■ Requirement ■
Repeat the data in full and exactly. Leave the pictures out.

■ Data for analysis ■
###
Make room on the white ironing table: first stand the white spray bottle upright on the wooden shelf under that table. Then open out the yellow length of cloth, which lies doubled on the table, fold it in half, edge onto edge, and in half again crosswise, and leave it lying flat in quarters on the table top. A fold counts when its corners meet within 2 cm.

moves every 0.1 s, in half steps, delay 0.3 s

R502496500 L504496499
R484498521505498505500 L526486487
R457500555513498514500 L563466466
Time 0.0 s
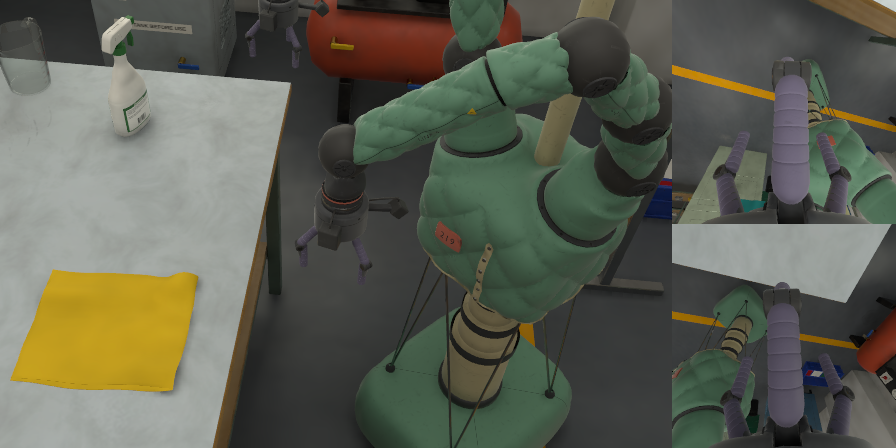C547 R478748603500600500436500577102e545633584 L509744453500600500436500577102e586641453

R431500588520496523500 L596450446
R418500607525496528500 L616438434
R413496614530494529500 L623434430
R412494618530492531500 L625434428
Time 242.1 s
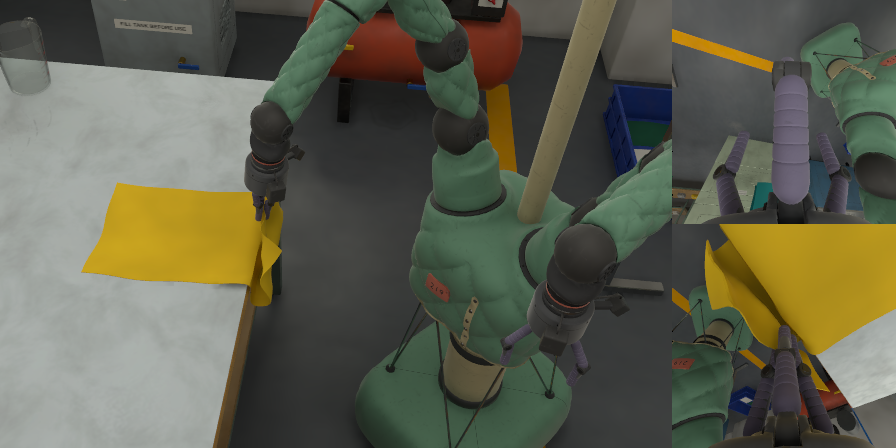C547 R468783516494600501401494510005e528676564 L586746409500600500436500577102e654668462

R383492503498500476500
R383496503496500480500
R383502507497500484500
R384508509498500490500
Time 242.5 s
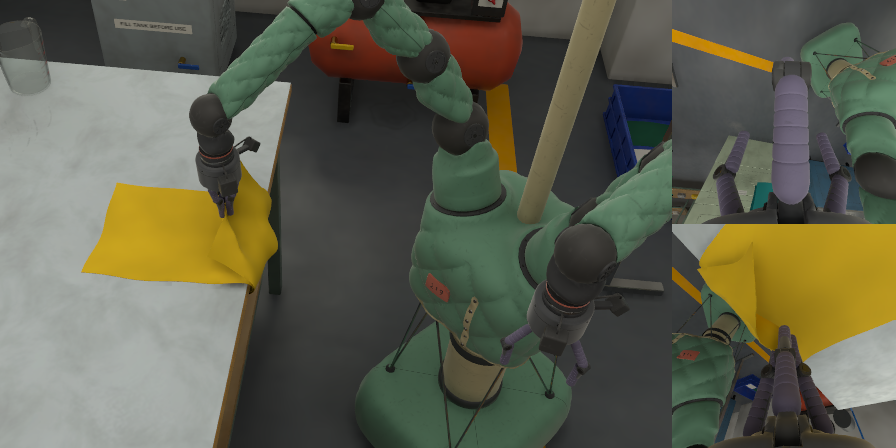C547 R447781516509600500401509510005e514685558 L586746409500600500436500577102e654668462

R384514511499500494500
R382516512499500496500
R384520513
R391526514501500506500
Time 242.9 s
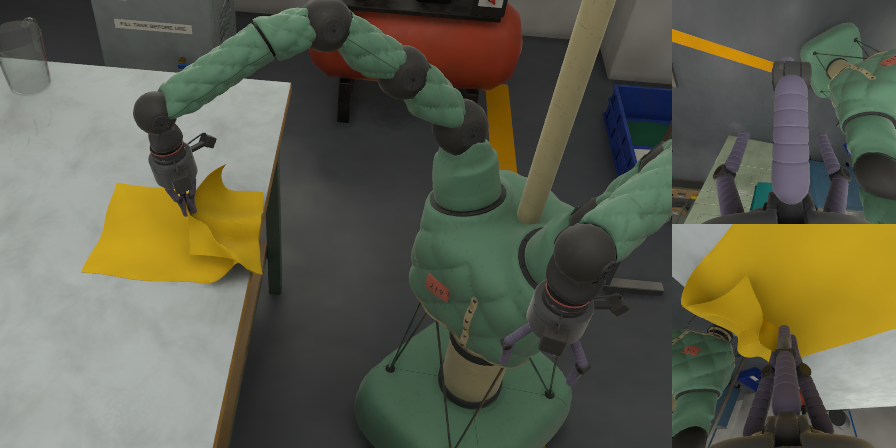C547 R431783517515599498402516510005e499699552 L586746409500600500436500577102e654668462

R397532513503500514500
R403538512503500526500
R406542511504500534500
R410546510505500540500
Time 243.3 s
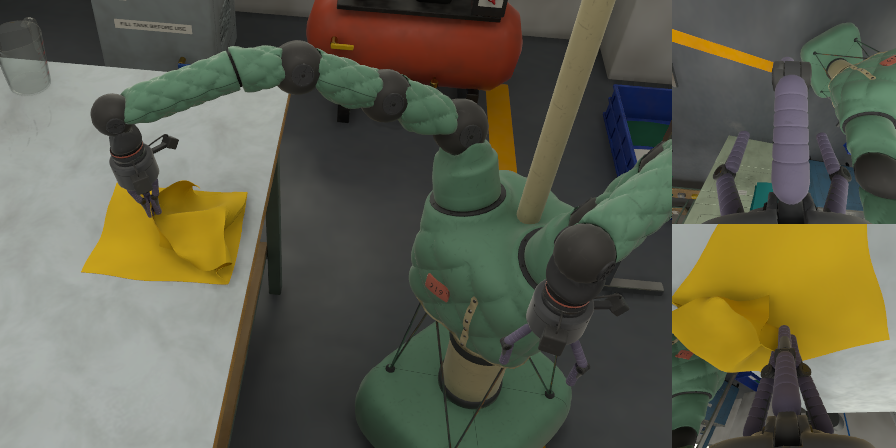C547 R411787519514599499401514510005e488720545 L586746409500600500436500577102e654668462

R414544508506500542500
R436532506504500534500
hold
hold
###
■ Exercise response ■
Make room on the white ironing table: first stand the white spray bottle upright on the wooden shelf under that table. Then open out the yellow length of cloth, which lies doubled on the table, fold it in half, edge onto edge, and in half again crosswise, and leave it lying flat in quarters on the table top. A fold counts when its corners meet within 2 cm.

moves every 0.1 s, in half steps, delay 0.3 s

R502496500 L504496499
R484498521505498505500 L526486487
R457500555513498514500 L563466466
Time 0.0 s
C547 R478748603500600500436500577102e545633584 L509744453500600500436500577102e586641453

R431500588520496523500 L596450446
R418500607525496528500 L616438434
R413496614530494529500 L623434430
R412494618530492531500 L625434428
Time 242.1 s
C547 R468783516494600501401494510005e528676564 L586746409500600500436500577102e654668462

R383492503498500476500
R383496503496500480500
R383502507497500484500
R384508509498500490500
Time 242.5 s
C547 R447781516509600500401509510005e514685558 L586746409500600500436500577102e654668462

R384514511499500494500
R382516512499500496500
R384520513
R391526514501500506500
Time 242.9 s
C547 R431783517515599498402516510005e499699552 L586746409500600500436500577102e654668462

R397532513503500514500
R403538512503500526500
R406542511504500534500
R410546510505500540500
Time 243.3 s
C547 R411787519514599499401514510005e488720545 L586746409500600500436500577102e654668462

R414544508506500542500
R436532506504500534500
hold
hold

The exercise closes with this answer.